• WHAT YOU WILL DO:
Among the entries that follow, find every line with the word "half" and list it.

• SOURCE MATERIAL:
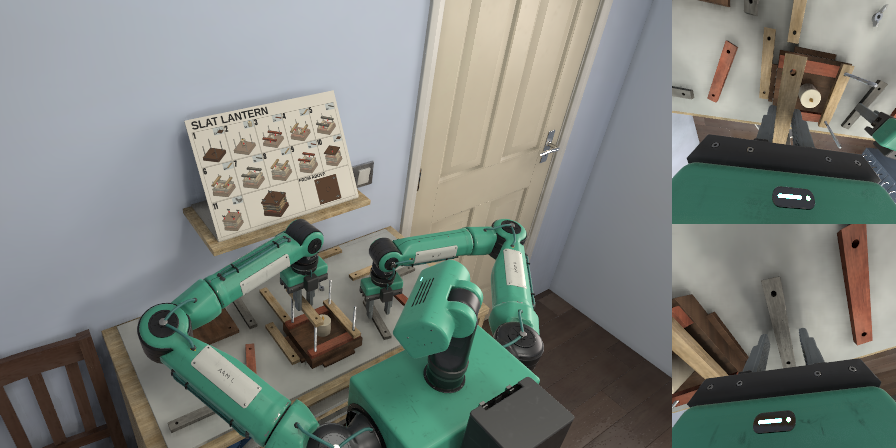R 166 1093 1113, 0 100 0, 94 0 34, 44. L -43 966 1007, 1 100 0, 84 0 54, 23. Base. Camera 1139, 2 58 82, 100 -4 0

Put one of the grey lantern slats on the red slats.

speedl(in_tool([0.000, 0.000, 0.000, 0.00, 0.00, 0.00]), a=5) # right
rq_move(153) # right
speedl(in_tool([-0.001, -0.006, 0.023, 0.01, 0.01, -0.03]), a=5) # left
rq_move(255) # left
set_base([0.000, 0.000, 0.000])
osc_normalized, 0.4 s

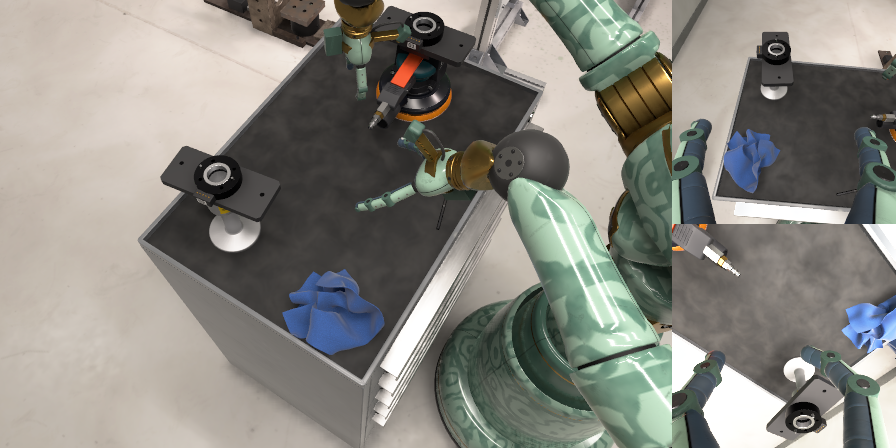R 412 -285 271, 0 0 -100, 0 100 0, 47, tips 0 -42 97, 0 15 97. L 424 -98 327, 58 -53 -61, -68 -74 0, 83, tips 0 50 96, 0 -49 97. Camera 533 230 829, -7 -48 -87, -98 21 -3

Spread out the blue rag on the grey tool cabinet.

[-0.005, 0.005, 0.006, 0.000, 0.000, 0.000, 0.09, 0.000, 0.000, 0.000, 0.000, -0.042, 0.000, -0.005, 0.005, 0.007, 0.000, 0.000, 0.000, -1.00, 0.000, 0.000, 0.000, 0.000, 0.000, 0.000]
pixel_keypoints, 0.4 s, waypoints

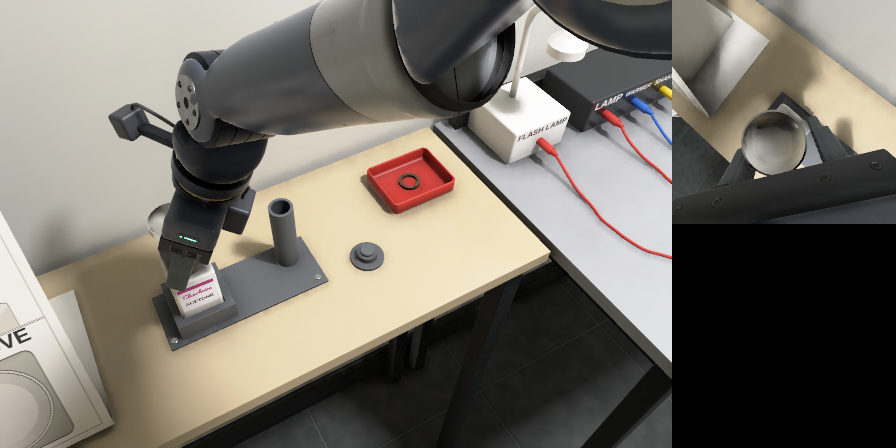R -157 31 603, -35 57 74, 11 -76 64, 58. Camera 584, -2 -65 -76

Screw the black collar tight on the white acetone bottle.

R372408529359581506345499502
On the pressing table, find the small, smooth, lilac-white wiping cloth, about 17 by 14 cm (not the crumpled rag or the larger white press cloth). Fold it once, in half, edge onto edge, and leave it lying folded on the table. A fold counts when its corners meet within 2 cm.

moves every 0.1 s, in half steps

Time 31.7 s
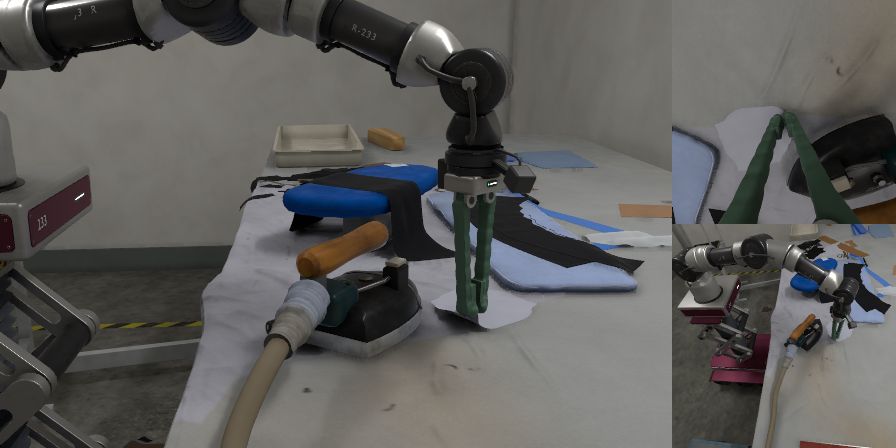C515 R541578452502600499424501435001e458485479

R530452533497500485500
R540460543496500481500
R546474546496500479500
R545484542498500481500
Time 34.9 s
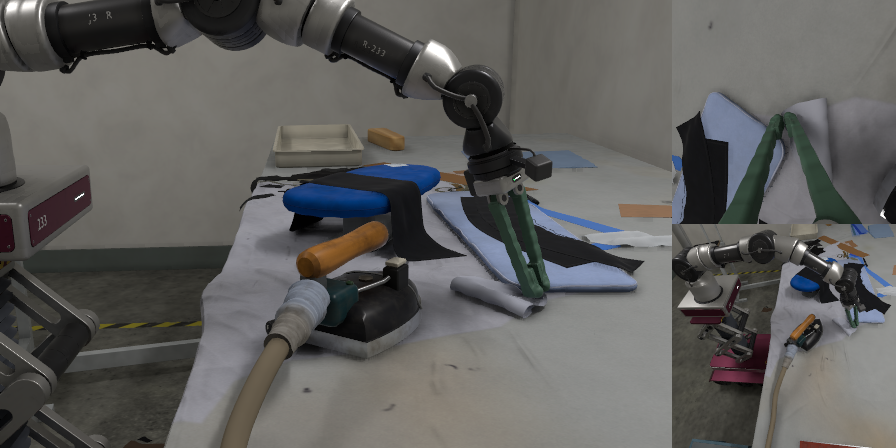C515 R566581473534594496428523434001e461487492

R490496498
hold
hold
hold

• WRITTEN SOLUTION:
On the pressing table, find the small, smooth, lilac-white wiping cloth, about 17 by 14 cm (not the crumpled rag or the larger white press cloth). Fold it once, in half, edge onto edge, and leave it lying folded on the table. A fold counts when its corners meet within 2 cm.
moves every 0.1 s, in half steps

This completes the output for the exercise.